La Conférence internationale N’Ko a poursuivi ses travaux le 27 septembre à Abidjan. Après les présentations des organisations, le professeur Baba Mamadi Diane, pionnier du N’Ko, a marqué la journée par un discours attendu sur la nature de l’écriture. Le représentant du réseau central N’Ko, Bassabaty Sidibé, a pour sa part insisté sur l’union comme arme principale du mouvement.
La séance s’est ouverte par une poésie de Mandén Djeliba Kouyaté en hommage aux héros africains. Ensuite, les représentants de douze organisations ont exposé leurs réalisations et perspectives autour du développement du N’Ko.
L’un des moments marquants fut l’intervention du Professeur Baba Mamadi Diane, président de l’OMD-N’Ko, considéré comme l’une des personnalités les plus influentes du mouvement.

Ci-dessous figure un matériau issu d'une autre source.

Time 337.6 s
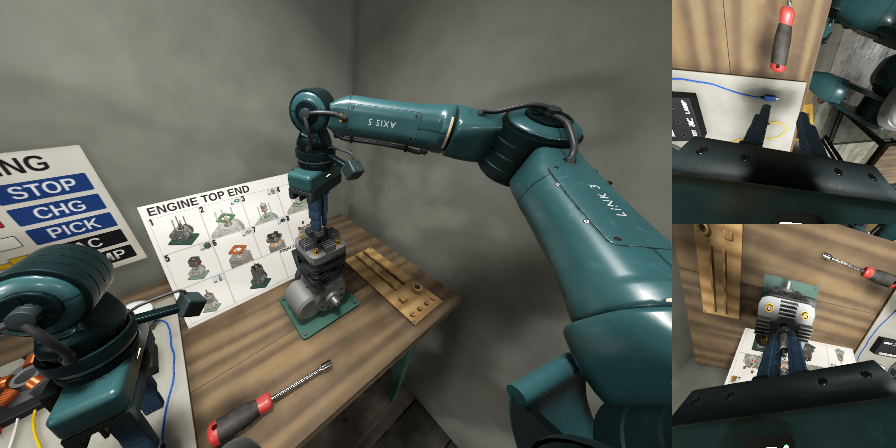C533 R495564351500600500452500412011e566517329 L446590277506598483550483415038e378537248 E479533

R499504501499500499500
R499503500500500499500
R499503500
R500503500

Élève de Solomana Kanté, il a publié des dizaines de livres, contribué à la diffusion des œuvres du créateur du N’Ko et participé à l’informatisation de l’écriture dès 1992 avec l’introduction du clavier Manden Koma Kouda.
Face aux polémiques récurrentes, il a clarifié le statut du N’Ko :
« Cette écriture qui est devant vous s’appelle N’Ko. Mais il ne faut pas croire que ce n’est que l’alphabet. Nos langues elles-mêmes s’appellent N’Ko, car dire N’ko signifie “je dis”. C’est le commencement de toute parole. »
Il a poursuivi en expliquant que certaines langues ne portent que le nom de leurs locuteurs :
« Le français, malgré sa richesse, tire son nom des Français. L’arabe n’a pas de nom indépendant, seulement celui de ses locuteurs. Mais nos langues, elles, ont un nom propre : le N’Ko. Lorsque Solomana Kanté a créé l’alphabet, il a choisi le nom de sa langue directement. »
Pour Diane, cette dualité est une force, et non une contradiction :
« Si tu dis que le N’Ko est une langue, tu n’as pas tort. Si tu dis que c’est un alphabet, tu n’as pas tort non plus. Ne polémiquons pas. »
Autre moment fort : l’intervention de Bassabaty Sidibé, représentant du réseau central N’Ko et de N’Ko Semba. Il a insisté sur la nécessité d’une meilleure structuration du mouvement :
« Le N’Ko a besoin d’organisation pour relever ses défis. Notre arme est l’union. Nous n’avons pas d’armes de guerre, mais si nous restons unis, nous pourrons montrer notre influence. »
La journée s’est poursuivie avec les interventions des autres délégations, rappelant la nécessité de lier le travail scientifique, éducatif et numérique pour assurer au N’Ko une place durable dans le monde moderne.
Ce deuxième jour a ainsi mis en lumière deux axes essentiels : la clarification identitaire apportée par Baba Mamadi Diane et l’appel à l’union des organisations par Bassabaty Sidibé.